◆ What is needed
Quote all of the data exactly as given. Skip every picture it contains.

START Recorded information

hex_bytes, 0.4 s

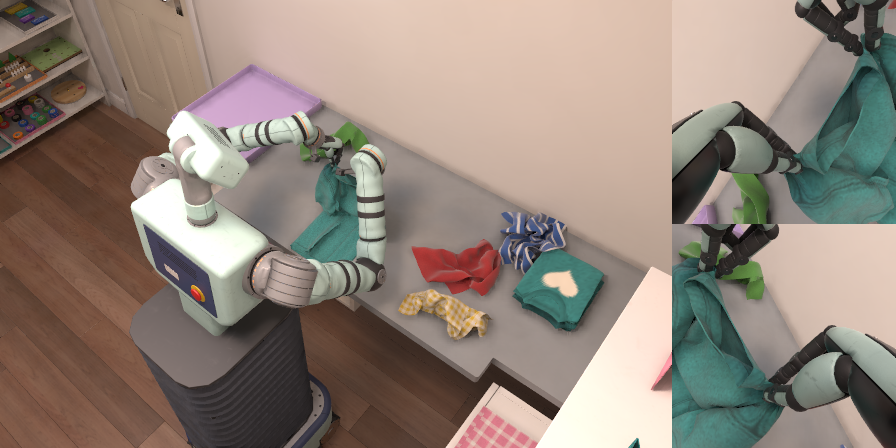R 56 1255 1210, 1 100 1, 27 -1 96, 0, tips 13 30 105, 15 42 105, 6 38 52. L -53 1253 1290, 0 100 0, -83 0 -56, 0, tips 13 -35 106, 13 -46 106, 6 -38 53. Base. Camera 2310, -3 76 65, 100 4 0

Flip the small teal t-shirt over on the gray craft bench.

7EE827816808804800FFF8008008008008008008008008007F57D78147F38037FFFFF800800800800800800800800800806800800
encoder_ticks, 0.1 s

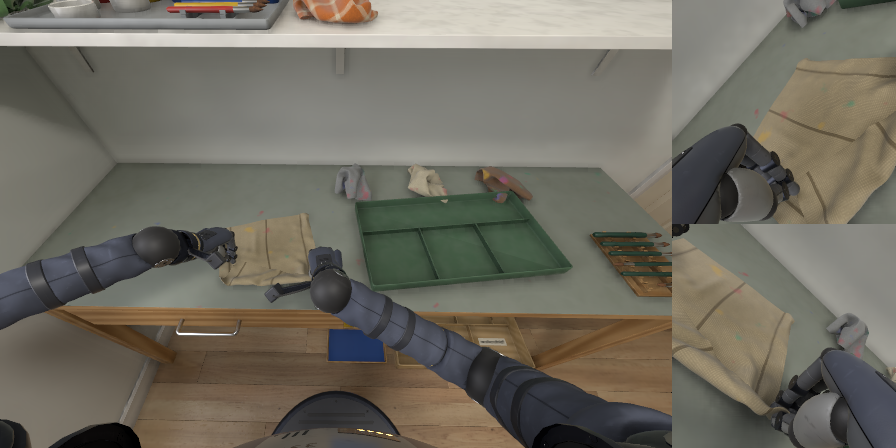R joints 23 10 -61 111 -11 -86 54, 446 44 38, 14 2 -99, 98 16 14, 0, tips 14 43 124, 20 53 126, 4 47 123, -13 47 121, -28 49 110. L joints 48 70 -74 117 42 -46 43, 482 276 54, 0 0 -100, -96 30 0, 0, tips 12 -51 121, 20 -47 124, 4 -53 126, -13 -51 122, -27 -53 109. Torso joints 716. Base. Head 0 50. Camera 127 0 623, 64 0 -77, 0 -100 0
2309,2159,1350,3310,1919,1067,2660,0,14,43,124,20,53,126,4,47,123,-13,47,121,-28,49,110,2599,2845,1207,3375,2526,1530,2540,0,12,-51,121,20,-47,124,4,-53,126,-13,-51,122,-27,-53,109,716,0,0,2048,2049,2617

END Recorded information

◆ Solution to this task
hex_bytes, 0.4 s

R 56 1255 1210, 1 100 1, 27 -1 96, 0, tips 13 30 105, 15 42 105, 6 38 52. L -53 1253 1290, 0 100 0, -83 0 -56, 0, tips 13 -35 106, 13 -46 106, 6 -38 53. Base. Camera 2310, -3 76 65, 100 4 0

Flip the small teal t-shirt over on the gray craft bench.

7EE827816808804800FFF8008008008008008008008008007F57D78147F38037FFFFF800800800800800800800800800806800800
encoder_ticks, 0.1 s

R joints 23 10 -61 111 -11 -86 54, 446 44 38, 14 2 -99, 98 16 14, 0, tips 14 43 124, 20 53 126, 4 47 123, -13 47 121, -28 49 110. L joints 48 70 -74 117 42 -46 43, 482 276 54, 0 0 -100, -96 30 0, 0, tips 12 -51 121, 20 -47 124, 4 -53 126, -13 -51 122, -27 -53 109. Torso joints 716. Base. Head 0 50. Camera 127 0 623, 64 0 -77, 0 -100 0
2309,2159,1350,3310,1919,1067,2660,0,14,43,124,20,53,126,4,47,123,-13,47,121,-28,49,110,2599,2845,1207,3375,2526,1530,2540,0,12,-51,121,20,-47,124,4,-53,126,-13,-51,122,-27,-53,109,716,0,0,2048,2049,2617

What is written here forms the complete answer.